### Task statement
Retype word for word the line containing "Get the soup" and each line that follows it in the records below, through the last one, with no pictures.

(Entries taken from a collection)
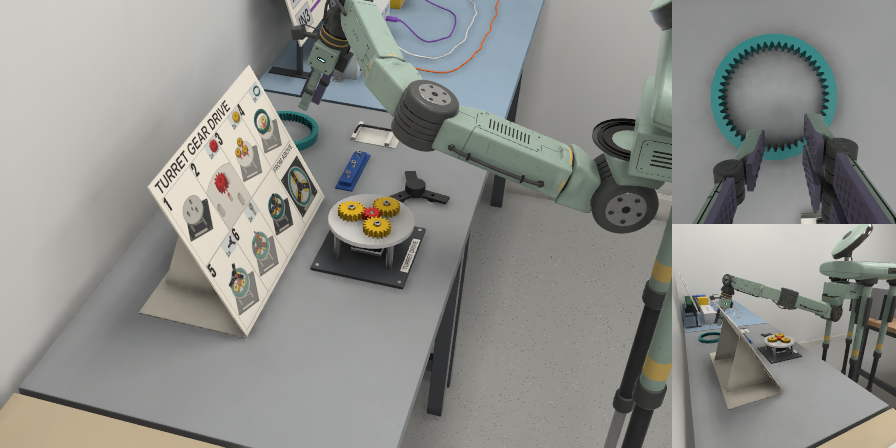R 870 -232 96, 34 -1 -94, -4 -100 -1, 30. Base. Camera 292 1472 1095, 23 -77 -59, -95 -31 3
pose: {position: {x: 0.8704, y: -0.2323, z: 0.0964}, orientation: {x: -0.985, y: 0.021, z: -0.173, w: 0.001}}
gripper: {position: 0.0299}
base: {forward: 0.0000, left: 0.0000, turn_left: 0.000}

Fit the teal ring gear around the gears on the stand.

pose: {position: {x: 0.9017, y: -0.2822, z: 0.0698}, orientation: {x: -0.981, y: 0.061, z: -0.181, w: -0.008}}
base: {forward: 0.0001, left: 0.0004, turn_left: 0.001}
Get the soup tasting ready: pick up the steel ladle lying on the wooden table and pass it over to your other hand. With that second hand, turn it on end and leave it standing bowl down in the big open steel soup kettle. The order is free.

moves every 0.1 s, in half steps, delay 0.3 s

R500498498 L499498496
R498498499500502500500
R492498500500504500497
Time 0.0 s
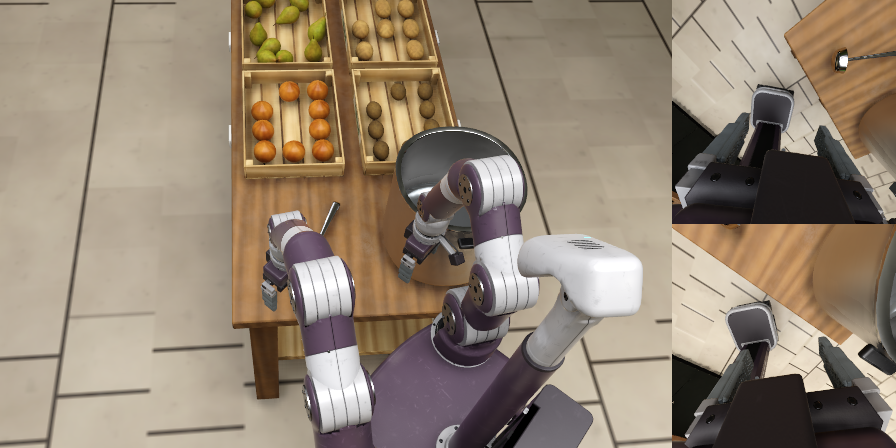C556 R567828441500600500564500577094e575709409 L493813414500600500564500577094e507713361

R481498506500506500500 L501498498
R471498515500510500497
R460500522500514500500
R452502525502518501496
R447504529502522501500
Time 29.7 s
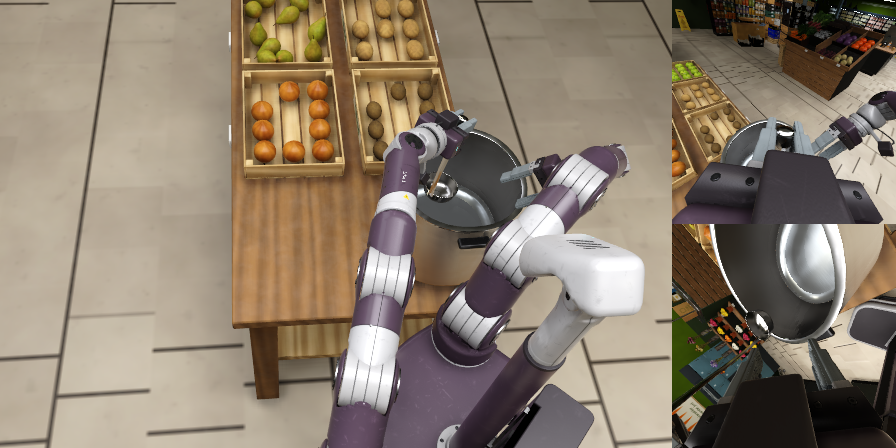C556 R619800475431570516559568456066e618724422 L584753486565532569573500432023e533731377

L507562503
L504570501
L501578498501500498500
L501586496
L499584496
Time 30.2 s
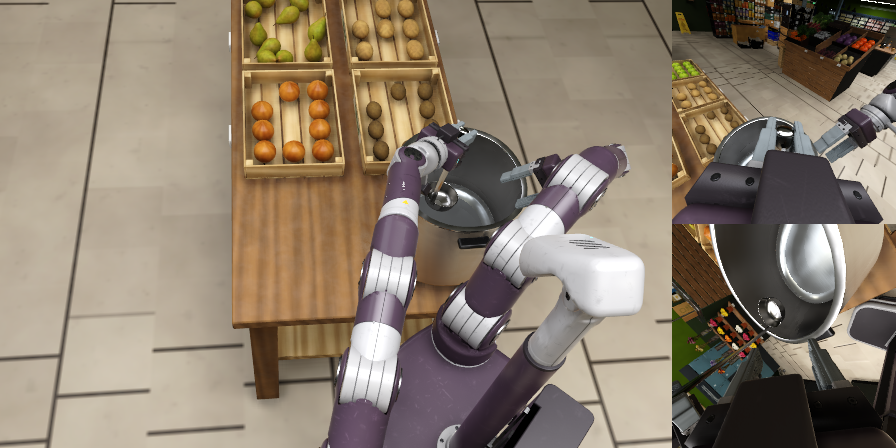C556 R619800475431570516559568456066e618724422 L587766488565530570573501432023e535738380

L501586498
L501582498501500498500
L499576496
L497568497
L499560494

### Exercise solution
Get the soup tasting ready: pick up the steel ladle lying on the wooden table and pass it over to your other hand. With that second hand, turn it on end and leave it standing bowl down in the big open steel soup kettle. The order is free.

moves every 0.1 s, in half steps, delay 0.3 s

R500498498 L499498496
R498498499500502500500
R492498500500504500497
Time 0.0 s
C556 R567828441500600500564500577094e575709409 L493813414500600500564500577094e507713361

R481498506500506500500 L501498498
R471498515500510500497
R460500522500514500500
R452502525502518501496
R447504529502522501500
Time 29.7 s
C556 R619800475431570516559568456066e618724422 L584753486565532569573500432023e533731377

L507562503
L504570501
L501578498501500498500
L501586496
L499584496
Time 30.2 s
C556 R619800475431570516559568456066e618724422 L587766488565530570573501432023e535738380

L501586498
L501582498501500498500
L499576496
L497568497
L499560494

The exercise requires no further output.